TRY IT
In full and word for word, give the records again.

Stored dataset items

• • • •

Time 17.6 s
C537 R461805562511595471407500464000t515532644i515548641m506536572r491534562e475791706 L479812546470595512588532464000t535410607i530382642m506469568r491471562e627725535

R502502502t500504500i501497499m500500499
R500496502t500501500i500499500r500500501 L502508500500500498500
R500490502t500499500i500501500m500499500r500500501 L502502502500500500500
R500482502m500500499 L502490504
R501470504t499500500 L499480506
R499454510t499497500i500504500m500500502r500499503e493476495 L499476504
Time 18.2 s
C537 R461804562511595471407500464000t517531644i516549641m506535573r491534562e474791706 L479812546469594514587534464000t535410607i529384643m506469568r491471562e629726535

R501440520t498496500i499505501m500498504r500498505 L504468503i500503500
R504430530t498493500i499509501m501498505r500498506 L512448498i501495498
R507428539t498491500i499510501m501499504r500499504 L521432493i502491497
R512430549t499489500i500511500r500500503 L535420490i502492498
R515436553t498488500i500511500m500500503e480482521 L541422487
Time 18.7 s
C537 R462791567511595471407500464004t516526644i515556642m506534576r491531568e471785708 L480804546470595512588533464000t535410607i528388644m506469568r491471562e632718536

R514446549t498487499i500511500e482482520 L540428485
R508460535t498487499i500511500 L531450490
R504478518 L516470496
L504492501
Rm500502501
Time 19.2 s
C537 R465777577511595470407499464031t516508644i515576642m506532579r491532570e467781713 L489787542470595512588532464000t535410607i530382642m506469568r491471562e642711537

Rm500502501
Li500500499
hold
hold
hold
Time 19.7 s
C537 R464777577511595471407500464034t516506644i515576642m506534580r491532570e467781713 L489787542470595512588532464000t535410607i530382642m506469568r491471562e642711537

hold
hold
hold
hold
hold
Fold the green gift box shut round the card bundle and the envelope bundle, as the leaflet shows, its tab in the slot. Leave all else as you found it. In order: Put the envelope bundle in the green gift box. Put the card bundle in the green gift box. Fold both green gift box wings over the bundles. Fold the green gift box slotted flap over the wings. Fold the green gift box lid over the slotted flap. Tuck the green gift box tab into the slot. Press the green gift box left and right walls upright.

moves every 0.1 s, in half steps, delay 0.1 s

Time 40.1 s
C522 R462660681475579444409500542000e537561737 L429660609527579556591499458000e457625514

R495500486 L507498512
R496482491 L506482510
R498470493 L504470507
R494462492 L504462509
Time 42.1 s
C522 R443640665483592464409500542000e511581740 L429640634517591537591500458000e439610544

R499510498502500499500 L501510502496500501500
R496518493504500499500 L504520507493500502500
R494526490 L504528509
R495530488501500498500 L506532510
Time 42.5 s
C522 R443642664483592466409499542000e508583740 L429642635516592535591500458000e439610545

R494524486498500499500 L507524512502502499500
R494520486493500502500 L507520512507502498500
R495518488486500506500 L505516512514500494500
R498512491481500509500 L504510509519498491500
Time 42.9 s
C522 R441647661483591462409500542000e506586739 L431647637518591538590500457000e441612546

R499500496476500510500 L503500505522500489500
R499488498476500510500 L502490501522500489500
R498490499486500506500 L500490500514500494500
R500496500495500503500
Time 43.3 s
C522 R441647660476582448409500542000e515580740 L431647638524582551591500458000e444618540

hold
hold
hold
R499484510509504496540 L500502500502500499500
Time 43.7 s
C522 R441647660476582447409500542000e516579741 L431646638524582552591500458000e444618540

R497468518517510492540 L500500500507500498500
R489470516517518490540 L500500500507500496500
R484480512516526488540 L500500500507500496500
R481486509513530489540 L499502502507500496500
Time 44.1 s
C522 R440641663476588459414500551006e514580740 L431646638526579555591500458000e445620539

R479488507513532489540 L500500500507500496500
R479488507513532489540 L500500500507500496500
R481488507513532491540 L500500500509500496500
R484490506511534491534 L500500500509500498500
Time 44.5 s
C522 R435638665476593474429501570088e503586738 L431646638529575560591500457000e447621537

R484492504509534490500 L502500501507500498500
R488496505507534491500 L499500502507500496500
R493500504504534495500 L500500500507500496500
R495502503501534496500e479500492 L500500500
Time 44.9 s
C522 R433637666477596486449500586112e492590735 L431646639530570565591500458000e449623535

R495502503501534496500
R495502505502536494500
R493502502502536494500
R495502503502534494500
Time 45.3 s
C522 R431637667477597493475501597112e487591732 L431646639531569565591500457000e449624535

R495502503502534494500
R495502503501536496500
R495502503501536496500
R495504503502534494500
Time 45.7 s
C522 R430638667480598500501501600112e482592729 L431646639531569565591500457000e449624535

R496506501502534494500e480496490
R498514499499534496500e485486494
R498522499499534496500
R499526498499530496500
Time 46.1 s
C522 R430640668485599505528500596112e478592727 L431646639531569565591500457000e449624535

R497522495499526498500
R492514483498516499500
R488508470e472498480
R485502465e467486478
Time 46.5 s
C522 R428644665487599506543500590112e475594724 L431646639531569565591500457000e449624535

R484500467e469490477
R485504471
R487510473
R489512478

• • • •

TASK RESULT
Time 17.6 s
C537 R461805562511595471407500464000t515532644i515548641m506536572r491534562e475791706 L479812546470595512588532464000t535410607i530382642m506469568r491471562e627725535

R502502502t500504500i501497499m500500499
R500496502t500501500i500499500r500500501 L502508500500500498500
R500490502t500499500i500501500m500499500r500500501 L502502502500500500500
R500482502m500500499 L502490504
R501470504t499500500 L499480506
R499454510t499497500i500504500m500500502r500499503e493476495 L499476504
Time 18.2 s
C537 R461804562511595471407500464000t517531644i516549641m506535573r491534562e474791706 L479812546469594514587534464000t535410607i529384643m506469568r491471562e629726535

R501440520t498496500i499505501m500498504r500498505 L504468503i500503500
R504430530t498493500i499509501m501498505r500498506 L512448498i501495498
R507428539t498491500i499510501m501499504r500499504 L521432493i502491497
R512430549t499489500i500511500r500500503 L535420490i502492498
R515436553t498488500i500511500m500500503e480482521 L541422487
Time 18.7 s
C537 R462791567511595471407500464004t516526644i515556642m506534576r491531568e471785708 L480804546470595512588533464000t535410607i528388644m506469568r491471562e632718536

R514446549t498487499i500511500e482482520 L540428485
R508460535t498487499i500511500 L531450490
R504478518 L516470496
L504492501
Rm500502501
Time 19.2 s
C537 R465777577511595470407499464031t516508644i515576642m506532579r491532570e467781713 L489787542470595512588532464000t535410607i530382642m506469568r491471562e642711537

Rm500502501
Li500500499
hold
hold
hold
Time 19.7 s
C537 R464777577511595471407500464034t516506644i515576642m506534580r491532570e467781713 L489787542470595512588532464000t535410607i530382642m506469568r491471562e642711537

hold
hold
hold
hold
hold
Fold the green gift box shut round the card bundle and the envelope bundle, as the leaflet shows, its tab in the slot. Leave all else as you found it. In order: Put the envelope bundle in the green gift box. Put the card bundle in the green gift box. Fold both green gift box wings over the bundles. Fold the green gift box slotted flap over the wings. Fold the green gift box lid over the slotted flap. Tuck the green gift box tab into the slot. Press the green gift box left and right walls upright.

moves every 0.1 s, in half steps, delay 0.1 s

Time 40.1 s
C522 R462660681475579444409500542000e537561737 L429660609527579556591499458000e457625514

R495500486 L507498512
R496482491 L506482510
R498470493 L504470507
R494462492 L504462509
Time 42.1 s
C522 R443640665483592464409500542000e511581740 L429640634517591537591500458000e439610544

R499510498502500499500 L501510502496500501500
R496518493504500499500 L504520507493500502500
R494526490 L504528509
R495530488501500498500 L506532510
Time 42.5 s
C522 R443642664483592466409499542000e508583740 L429642635516592535591500458000e439610545

R494524486498500499500 L507524512502502499500
R494520486493500502500 L507520512507502498500
R495518488486500506500 L505516512514500494500
R498512491481500509500 L504510509519498491500
Time 42.9 s
C522 R441647661483591462409500542000e506586739 L431647637518591538590500457000e441612546

R499500496476500510500 L503500505522500489500
R499488498476500510500 L502490501522500489500
R498490499486500506500 L500490500514500494500
R500496500495500503500
Time 43.3 s
C522 R441647660476582448409500542000e515580740 L431647638524582551591500458000e444618540

hold
hold
hold
R499484510509504496540 L500502500502500499500
Time 43.7 s
C522 R441647660476582447409500542000e516579741 L431646638524582552591500458000e444618540

R497468518517510492540 L500500500507500498500
R489470516517518490540 L500500500507500496500
R484480512516526488540 L500500500507500496500
R481486509513530489540 L499502502507500496500
Time 44.1 s
C522 R440641663476588459414500551006e514580740 L431646638526579555591500458000e445620539

R479488507513532489540 L500500500507500496500
R479488507513532489540 L500500500507500496500
R481488507513532491540 L500500500509500496500
R484490506511534491534 L500500500509500498500
Time 44.5 s
C522 R435638665476593474429501570088e503586738 L431646638529575560591500457000e447621537

R484492504509534490500 L502500501507500498500
R488496505507534491500 L499500502507500496500
R493500504504534495500 L500500500507500496500
R495502503501534496500e479500492 L500500500
Time 44.9 s
C522 R433637666477596486449500586112e492590735 L431646639530570565591500458000e449623535

R495502503501534496500
R495502505502536494500
R493502502502536494500
R495502503502534494500
Time 45.3 s
C522 R431637667477597493475501597112e487591732 L431646639531569565591500457000e449624535

R495502503502534494500
R495502503501536496500
R495502503501536496500
R495504503502534494500
Time 45.7 s
C522 R430638667480598500501501600112e482592729 L431646639531569565591500457000e449624535

R496506501502534494500e480496490
R498514499499534496500e485486494
R498522499499534496500
R499526498499530496500
Time 46.1 s
C522 R430640668485599505528500596112e478592727 L431646639531569565591500457000e449624535

R497522495499526498500
R492514483498516499500
R488508470e472498480
R485502465e467486478
Time 46.5 s
C522 R428644665487599506543500590112e475594724 L431646639531569565591500457000e449624535

R484500467e469490477
R485504471
R487510473
R489512478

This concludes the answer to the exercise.